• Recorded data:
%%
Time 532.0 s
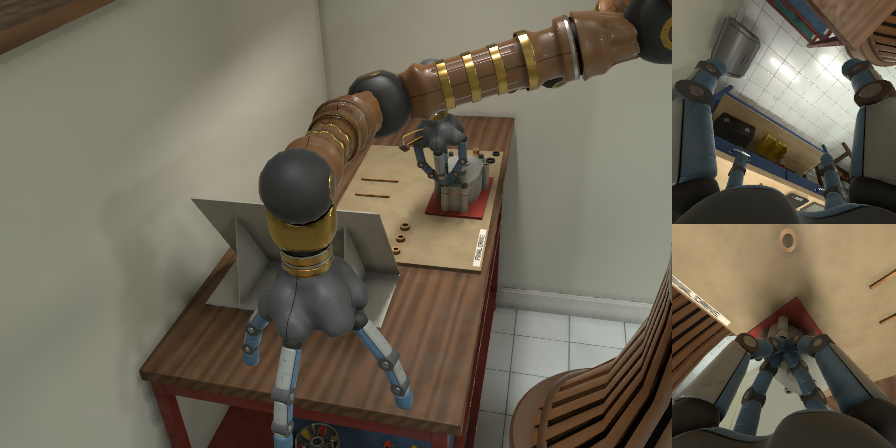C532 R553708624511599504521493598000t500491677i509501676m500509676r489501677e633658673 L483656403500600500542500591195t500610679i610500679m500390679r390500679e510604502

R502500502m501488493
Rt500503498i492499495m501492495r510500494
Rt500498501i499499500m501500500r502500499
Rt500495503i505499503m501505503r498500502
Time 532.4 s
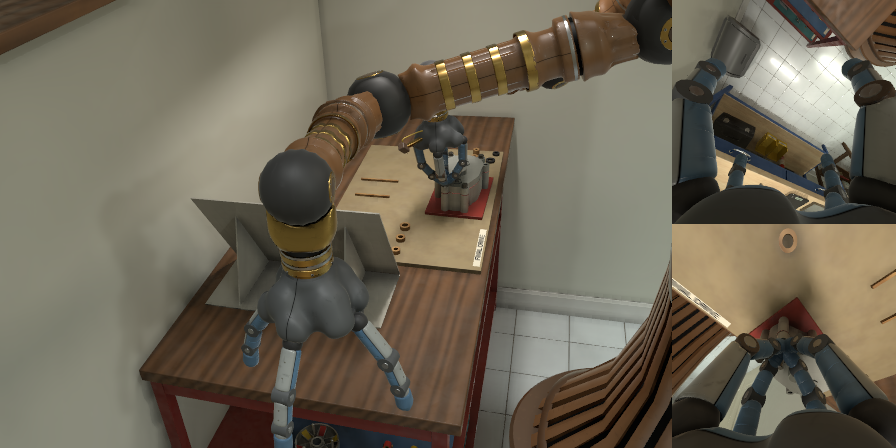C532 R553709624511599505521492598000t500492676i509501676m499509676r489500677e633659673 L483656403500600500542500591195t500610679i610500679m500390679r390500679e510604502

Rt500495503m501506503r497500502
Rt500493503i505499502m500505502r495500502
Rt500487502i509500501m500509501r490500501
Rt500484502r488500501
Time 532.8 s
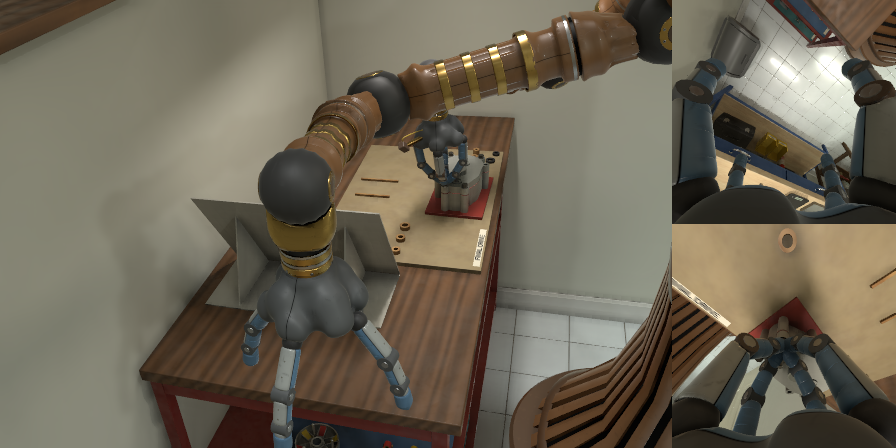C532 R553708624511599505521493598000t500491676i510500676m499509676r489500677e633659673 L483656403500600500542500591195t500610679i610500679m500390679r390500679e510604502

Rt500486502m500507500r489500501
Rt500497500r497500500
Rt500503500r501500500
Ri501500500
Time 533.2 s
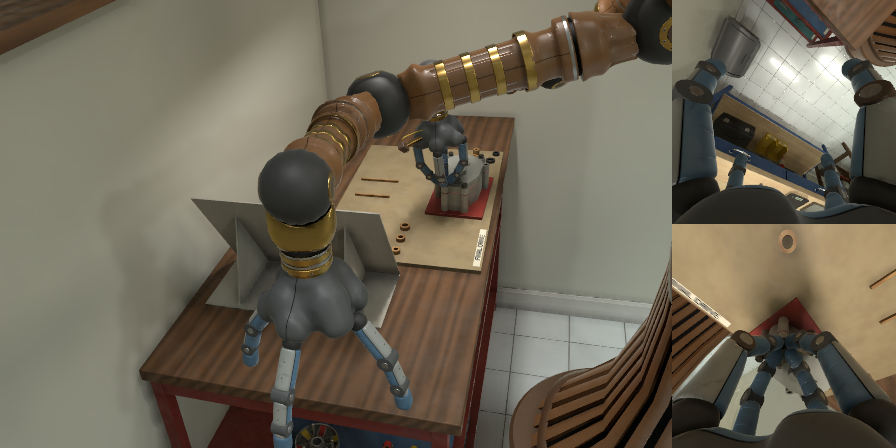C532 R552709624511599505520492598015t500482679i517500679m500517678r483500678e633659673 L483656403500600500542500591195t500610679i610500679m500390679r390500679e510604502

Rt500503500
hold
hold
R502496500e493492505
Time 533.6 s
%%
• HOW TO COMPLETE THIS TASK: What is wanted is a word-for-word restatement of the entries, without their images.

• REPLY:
Time 532.0 s
C532 R553708624511599504521493598000t500491677i509501676m500509676r489501677e633658673 L483656403500600500542500591195t500610679i610500679m500390679r390500679e510604502

R502500502m501488493
Rt500503498i492499495m501492495r510500494
Rt500498501i499499500m501500500r502500499
Rt500495503i505499503m501505503r498500502
Time 532.4 s
C532 R553709624511599505521492598000t500492676i509501676m499509676r489500677e633659673 L483656403500600500542500591195t500610679i610500679m500390679r390500679e510604502

Rt500495503m501506503r497500502
Rt500493503i505499502m500505502r495500502
Rt500487502i509500501m500509501r490500501
Rt500484502r488500501
Time 532.8 s
C532 R553708624511599505521493598000t500491676i510500676m499509676r489500677e633659673 L483656403500600500542500591195t500610679i610500679m500390679r390500679e510604502

Rt500486502m500507500r489500501
Rt500497500r497500500
Rt500503500r501500500
Ri501500500
Time 533.2 s
C532 R552709624511599505520492598015t500482679i517500679m500517678r483500678e633659673 L483656403500600500542500591195t500610679i610500679m500390679r390500679e510604502

Rt500503500
hold
hold
R502496500e493492505
Time 533.6 s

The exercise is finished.